Search Engine Optimization Add comments

This was sent to me by a colleague frustrated with writing for the search engines. He was trained in the style of Strunk & White and hates adding more keywords to prose when it is unnecessary. In practice, we must write to make sure keyword phrases are highlighted in the page content, and should not lazily stuff keywords in all corners of our copy.

Re: SEO writing: making things bigger for bigger’s sake.

It seems the SEO commandments are:

THY GOD SHALL NOT BE THE READER

THY GOD SHALL BE GOOGLE

THOU SHALT BE VERBOSE

THOU SHALT BE REPETITIVE

THOU SHALT BE REDUNDANT

THOU SHALT BE LOQUATIOUS

BLESSED BE THY NAME, OH GOOGLE.

AMEN

(and alas)

I find it difficult to give up concern for the reader. That is why I write paragraphs with a bold first line that holds the key information.

That way the reader can get more essential info and skip some of the palaver.

Here’s an idea– why not make a big, fat website that search engines will love— and on the first page a well-noted link to a Reader’s Digest version –lean & clean.

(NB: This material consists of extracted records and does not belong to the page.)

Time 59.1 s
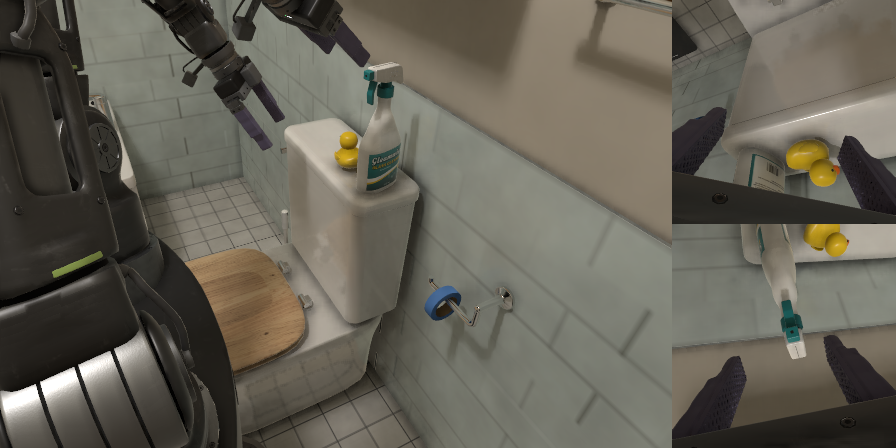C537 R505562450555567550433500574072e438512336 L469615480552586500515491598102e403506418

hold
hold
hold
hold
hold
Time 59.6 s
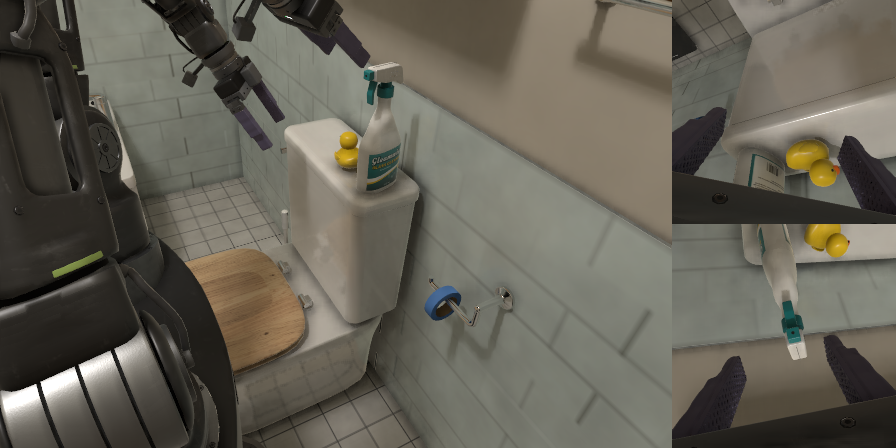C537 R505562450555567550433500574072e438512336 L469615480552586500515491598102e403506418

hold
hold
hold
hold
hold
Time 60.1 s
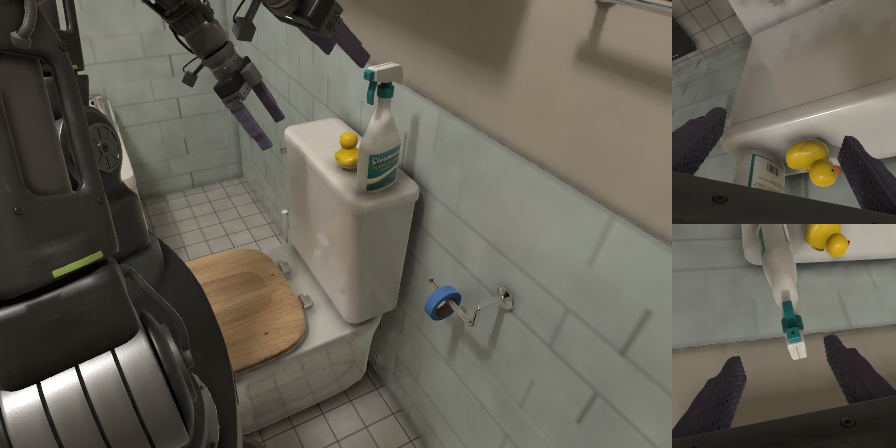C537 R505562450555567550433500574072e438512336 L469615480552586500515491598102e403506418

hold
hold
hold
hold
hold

Interesting idea, as long as it is not duplicate content.

Related posts:

  1. Writing Good Title Tags
  2. PPC Trademark Bidding
  3. 5 Steps To Search Engine Optimization
  4. Effective Page Structure
  5. Breakdown of a Good Page Title Element

One Response to “SEO Writing Commandments”

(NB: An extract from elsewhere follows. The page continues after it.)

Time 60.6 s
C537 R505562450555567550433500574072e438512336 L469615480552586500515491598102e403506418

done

  1. The Naked SEO Guide from Netpaths » Blog Archive » 5 Ways To Break the Email Newsletter Sound Barrier Says:

    [...] Be Relevant Nothing is worse than receiving email that does not relate to your business or is something you are not expecting. Write for your audience and give them specifics. Whenever you sit down to write remember your high school english teacher telling you to be precise and direct. [...]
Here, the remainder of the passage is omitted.